The executable currently does not support any command-line arguments. By default, once started it will accept WebSocket connections on ws://localhost:20808/ws. It will store the persistent configuration and databases in a ./accounts folder relative to the directory from where it is started.
The server can be configured with environment variables:
| variable | default | description |
|---|---|---|
DC_PORT |
20808 |
port to listen on |
DC_ACCOUNTS_PATH |
./accounts |
path to storage directory |
If you are targeting other architectures (like KaiOS or Android), the webserver binary can be cross-compiled easily with rust-cross:
cross build --features=webserver --target armv7-linux-androideabi --release
Using the TypeScript/JavaScript client
The package includes a JavaScript/TypeScript client which is partially auto-generated through the JSON-RPC library used by this crate (yerpc). Find the source in the typescript folder.
To use it locally, first install the dependencies and compile the TypeScript code to JavaScript:
cd typescript
npm install
npm run build
The JavaScript client is not yet published on NPM (but will likely be soon). Currently, it is recommended to vendor the bundled build. After running npm run build as documented above, there will be a file dist/deltachat.bundle.js. This is an ESM module containing all dependencies. Copy this file to your project and import the DeltaChat class.
import { DeltaChat } from './deltachat.bundle.js'
const dc = new DeltaChat('ws://localhost:20808/ws')
const accounts = await dc.rpc.getAllAccounts()
console.log('accounts', accounts)
A script is included to build autogenerated documentation, which includes all RPC methods:
cd typescript
npm run docs
Then open the typescript/docs folder in a web browser.
Development
Running the example app
We include a small demo web application that talks to the WebSocket server. It can be used for testing. Feel invited to expand this.
cd typescript
npm run build
npm run example:build
npm run example:start
Then, open http://localhost:8080/example.html in a web browser.
Run npm run example:dev to live-rebuild the example app when files changes.
Testing
The crate includes both a basic Rust smoke test and more featureful integration tests that use the TypeScript client.
Rust tests
To run the Rust test, use this command:
cargo test
TypeScript tests
cd typescript
npm run test
This will build the deltachat-jsonrpc-server binary and then run a test suite against the WebSocket server.
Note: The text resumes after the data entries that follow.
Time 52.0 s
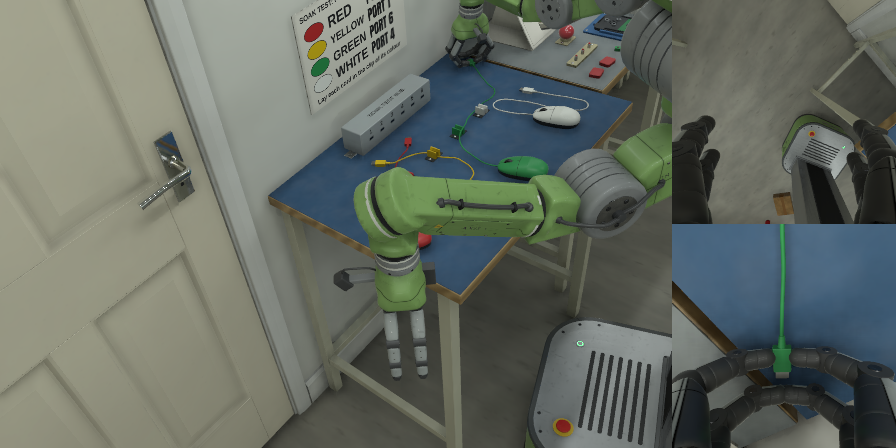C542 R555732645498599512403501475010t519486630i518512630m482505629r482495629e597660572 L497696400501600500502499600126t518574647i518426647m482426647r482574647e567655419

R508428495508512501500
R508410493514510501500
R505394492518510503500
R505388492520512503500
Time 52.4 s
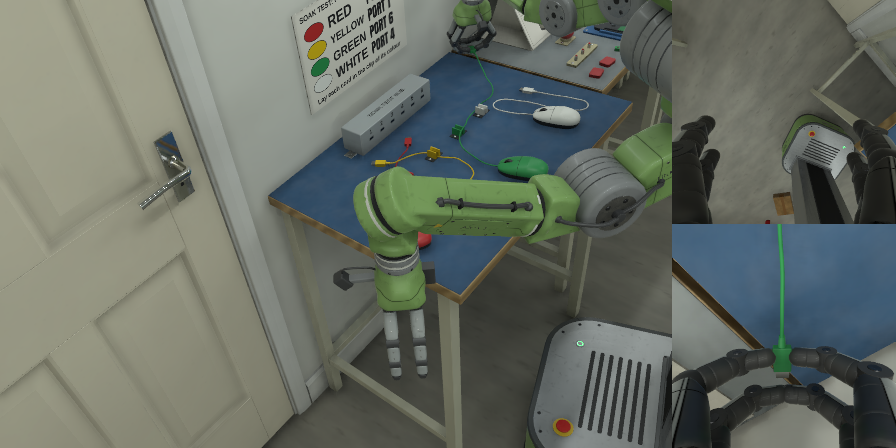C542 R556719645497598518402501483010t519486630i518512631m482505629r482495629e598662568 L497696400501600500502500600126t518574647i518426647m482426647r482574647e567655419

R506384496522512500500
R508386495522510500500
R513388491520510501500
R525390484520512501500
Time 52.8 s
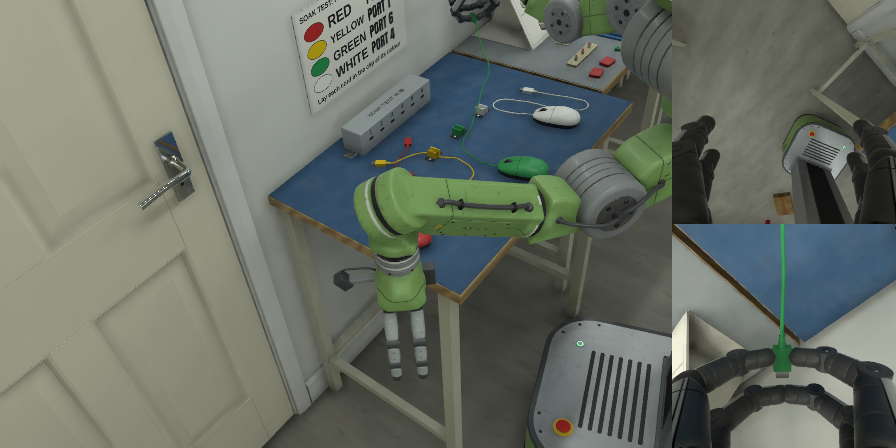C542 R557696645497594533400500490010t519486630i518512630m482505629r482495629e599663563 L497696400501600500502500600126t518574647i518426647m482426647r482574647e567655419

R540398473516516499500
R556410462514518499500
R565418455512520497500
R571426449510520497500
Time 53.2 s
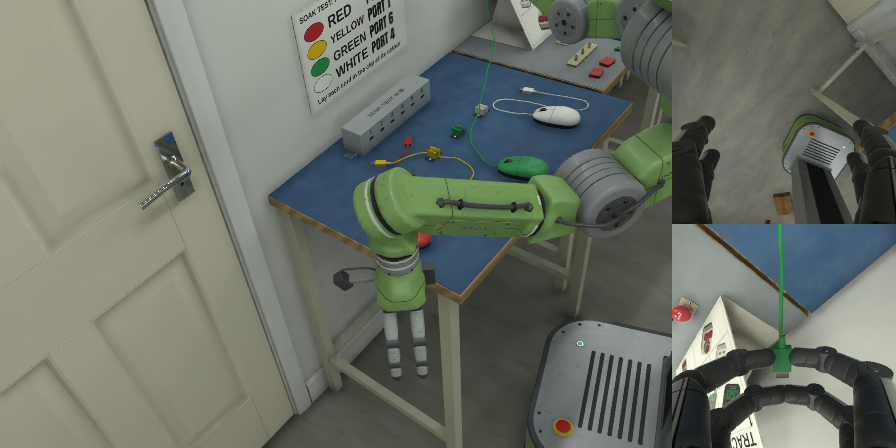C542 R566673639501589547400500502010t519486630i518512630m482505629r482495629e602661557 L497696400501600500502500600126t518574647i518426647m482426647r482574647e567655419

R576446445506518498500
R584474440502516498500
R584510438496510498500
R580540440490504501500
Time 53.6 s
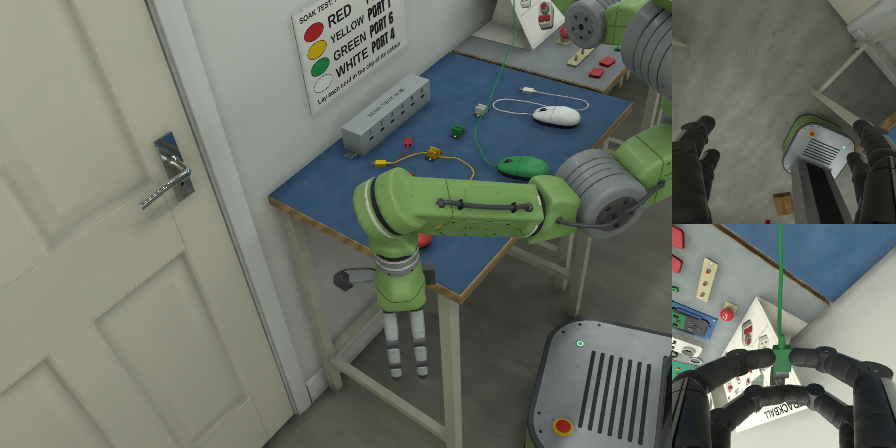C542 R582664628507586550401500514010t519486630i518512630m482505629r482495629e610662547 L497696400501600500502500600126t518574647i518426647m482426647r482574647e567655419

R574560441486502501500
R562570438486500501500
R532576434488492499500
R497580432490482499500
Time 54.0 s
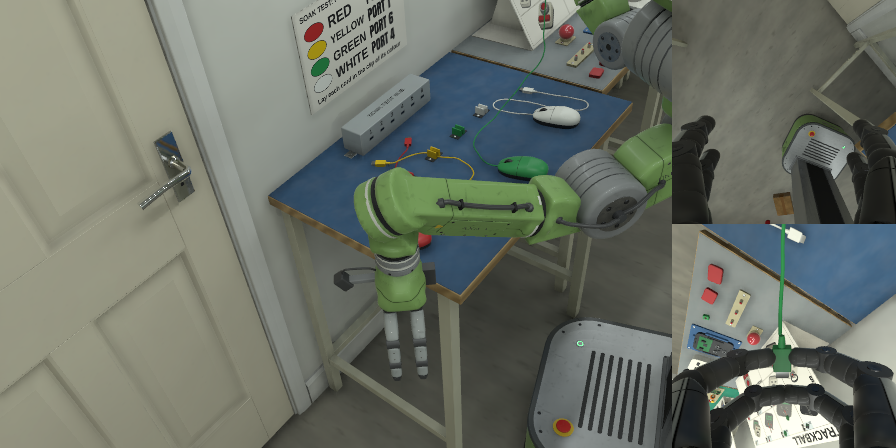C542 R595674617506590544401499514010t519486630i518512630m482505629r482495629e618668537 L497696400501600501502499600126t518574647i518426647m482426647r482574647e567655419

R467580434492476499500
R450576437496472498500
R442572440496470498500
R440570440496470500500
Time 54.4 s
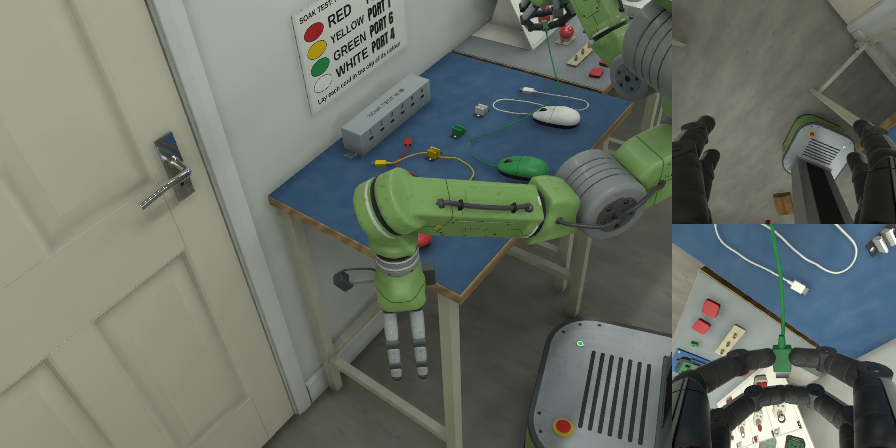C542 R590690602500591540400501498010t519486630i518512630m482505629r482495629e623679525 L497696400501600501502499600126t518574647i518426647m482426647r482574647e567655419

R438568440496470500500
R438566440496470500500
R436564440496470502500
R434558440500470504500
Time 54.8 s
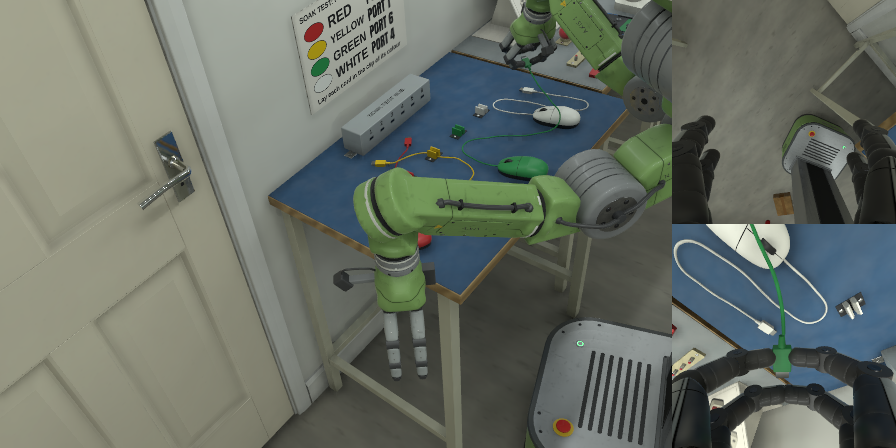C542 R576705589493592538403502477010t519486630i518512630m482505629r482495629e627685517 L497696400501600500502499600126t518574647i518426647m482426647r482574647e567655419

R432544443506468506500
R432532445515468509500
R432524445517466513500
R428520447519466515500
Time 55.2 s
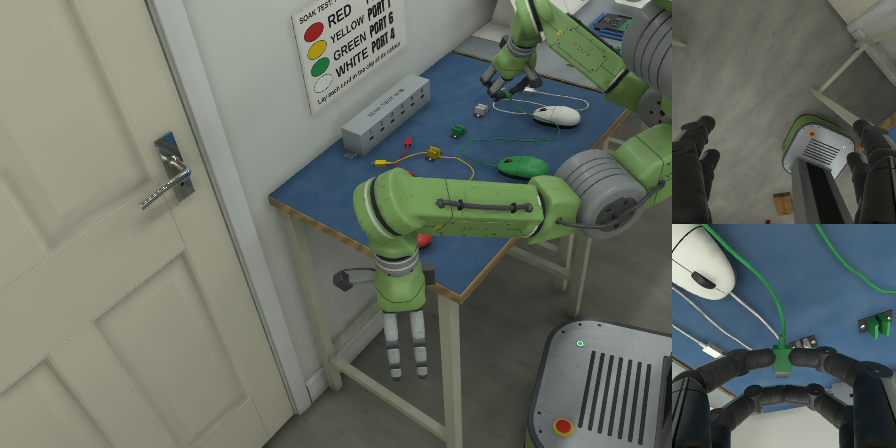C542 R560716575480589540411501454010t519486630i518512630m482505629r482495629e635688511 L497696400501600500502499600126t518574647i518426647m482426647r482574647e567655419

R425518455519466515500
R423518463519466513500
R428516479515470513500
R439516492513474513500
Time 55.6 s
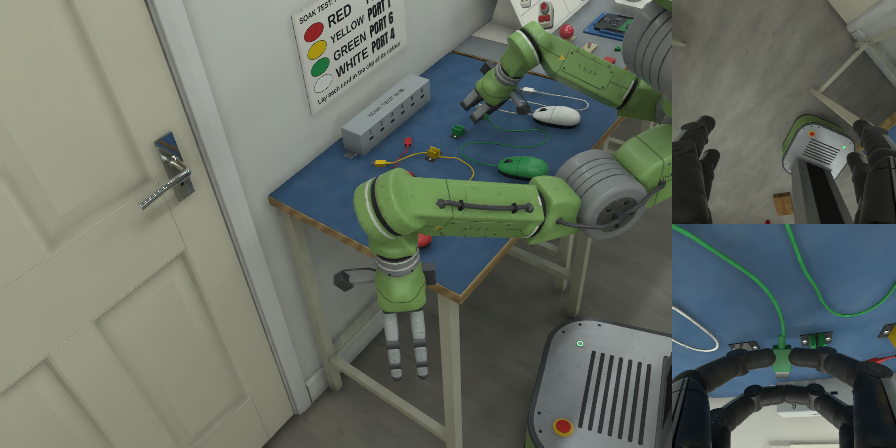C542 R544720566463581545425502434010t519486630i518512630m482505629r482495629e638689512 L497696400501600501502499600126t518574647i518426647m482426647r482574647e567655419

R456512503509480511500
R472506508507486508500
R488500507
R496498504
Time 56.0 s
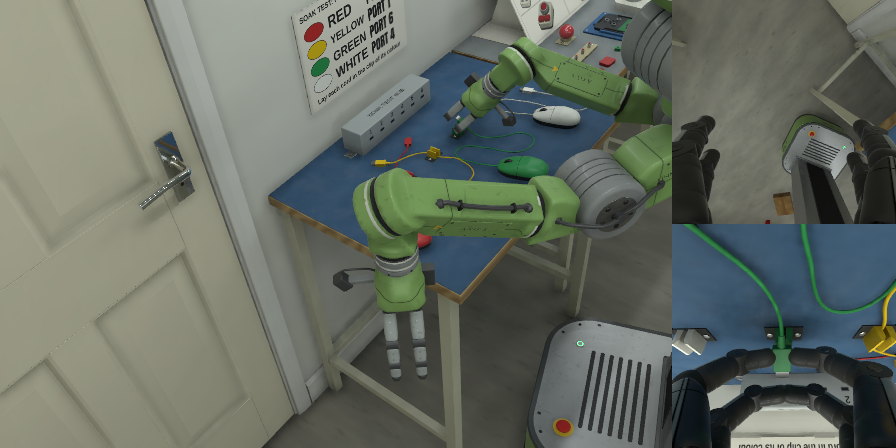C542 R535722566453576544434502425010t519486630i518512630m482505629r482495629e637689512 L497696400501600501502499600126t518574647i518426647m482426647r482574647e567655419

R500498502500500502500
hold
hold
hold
The test suite includes some tests that need online connectivity and a way to create test email accounts. To run these tests, talk to DeltaChat developers to get a token for the testrun.org service, or use a local instance of mailadm.
Then, set the CHATMAIL_DOMAIN environment variable to your testing email server domain.
CHATMAIL_DOMAIN=chat.example.org npm run test
Test Coverage
Running npm run test will report test coverage. For the coverage to be accurate the online tests need to be run.
If you are offline and want to see the coverage results anyway (even though they are inaccurate), you can bypass the errors of the online tests by setting the
COVERAGE_OFFLINE=1environment variable.
A summary of the coverage will be reported in the terminal after the test run. Open coverage/index.html in a web browser for a detailed report.